Het pelgrimeren evolueert echter voortdurend en elke pelgrim vult de tocht nu op zijn of haar eigen manier in. Sommigen hebben uiteraard religieuze motieven, maar ook sportieve of sociale motivaties tellen mee. Heel wat pelgrims dragen in hun rugzak niet enkel materiële dingen mee, maar ook iets wat ze op hun tocht een plaatsje willen geven.
De Camino naar Santiago de Compostela (ook wel Sint Jacobsroute of Jacobsweg genoemd) is populair en hoe dichter je bij de bestemming komt, hoe drukker belopen de routes zijn. De belangrijkste route door Spanje is de Camino Francés, een middeleeuwse verkeersas vanuit de Pyreneeën naar het graf van Jakobus. Bij aankomst in Santiago kan je een oorkonde krijgen, de zogenaamde Compostela; hiervoor moeten wandelaars minimum de laatste 100 km tot Santiago hebben afgelegd en fietsers de laatste 200 km. Heel wat pelgrims leggen slechts de afstand van Sarria naar Santiago af: dat voldoet om als pelgrim erkend te worden.
Pelgrimswegen dwars door België
Alleen al door België lopen er behalve de Via Limburgica nog zeven pelgrimswegen voor wandelaars, steeds aangeduid door de blauwe plaatjes met een gele jakobsschelp (soms ook met een jakobsschelp in de grond). Je kan ook aansluiten op de route vanaf je eigen woonplaats; ieder maakt zijn eigen persoonlijke tocht, je vertrekt dus waar je zelf wil.

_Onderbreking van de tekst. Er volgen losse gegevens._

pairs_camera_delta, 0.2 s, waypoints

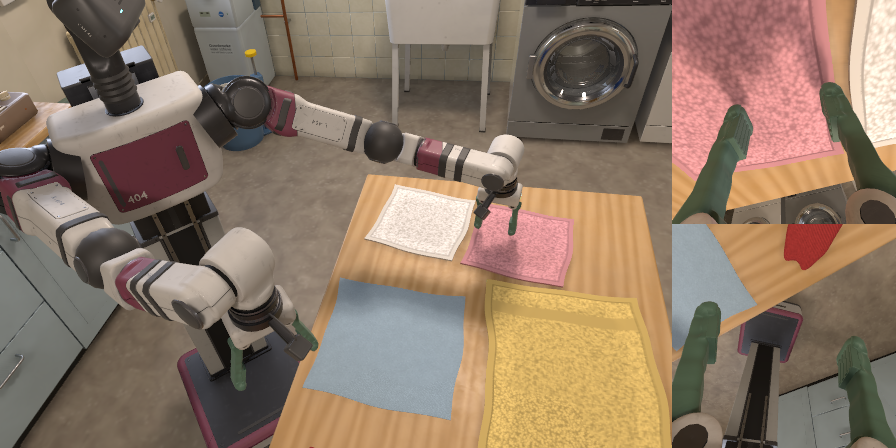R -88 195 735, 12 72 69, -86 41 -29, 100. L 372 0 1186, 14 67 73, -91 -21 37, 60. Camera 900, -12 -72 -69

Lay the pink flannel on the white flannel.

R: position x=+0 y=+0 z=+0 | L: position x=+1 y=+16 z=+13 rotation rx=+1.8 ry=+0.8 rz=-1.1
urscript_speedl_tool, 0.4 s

1. Via Brabantica of Via Gallia Belgica
Bergen op Zoom (NL) naar Saint-Quentin (FR)
326 km in 12 tot 15 stapdagen
2. Via Brugensis
Sluis (NL) tot Arras (FR)
199 km in 7 tot 9 stapdagen
3. Via Limburgica
Thorn (NL) tot Cognelée, vanaf daar volgt de Via Limburgica hetzelfde traject als de Via Monastica.

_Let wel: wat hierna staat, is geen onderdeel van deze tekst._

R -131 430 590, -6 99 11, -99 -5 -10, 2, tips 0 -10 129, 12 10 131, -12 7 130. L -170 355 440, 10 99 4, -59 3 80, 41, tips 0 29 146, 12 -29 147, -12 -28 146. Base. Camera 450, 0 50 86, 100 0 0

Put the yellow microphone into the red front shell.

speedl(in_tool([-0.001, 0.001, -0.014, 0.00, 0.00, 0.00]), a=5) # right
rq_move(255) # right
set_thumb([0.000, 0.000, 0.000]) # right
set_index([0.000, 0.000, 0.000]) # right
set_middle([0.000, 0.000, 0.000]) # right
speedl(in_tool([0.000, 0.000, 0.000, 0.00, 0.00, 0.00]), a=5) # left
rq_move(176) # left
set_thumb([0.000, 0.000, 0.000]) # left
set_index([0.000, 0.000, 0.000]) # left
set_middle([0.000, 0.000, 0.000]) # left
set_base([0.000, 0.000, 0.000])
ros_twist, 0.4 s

156 tot 258 km in 7 tot 12 stapdagen
4. Via Monastica
Vessem (NL) tot Rocroi (FR)
283 km in 10 tot 13 stapdagen
5. Via Scaldea
Vlissingen (NL) tot Reims (FR)
367 km in 14 tot 17 stapdagen
6. Via Tenera
Breda (NL) tot Hordain (FR)
293 km in 11 tot 14 stapdagen
7. Via Thiérache
Olloy-sur-Viroin (B) tot Saint-Quentin (FR)
133 km in 5 tot 6 stapdagen
8. Via Yprensis
Nieuwpoort (B) tot tussen Wervik en Menen, vanaf daar sluit je aan op de via Brugensis.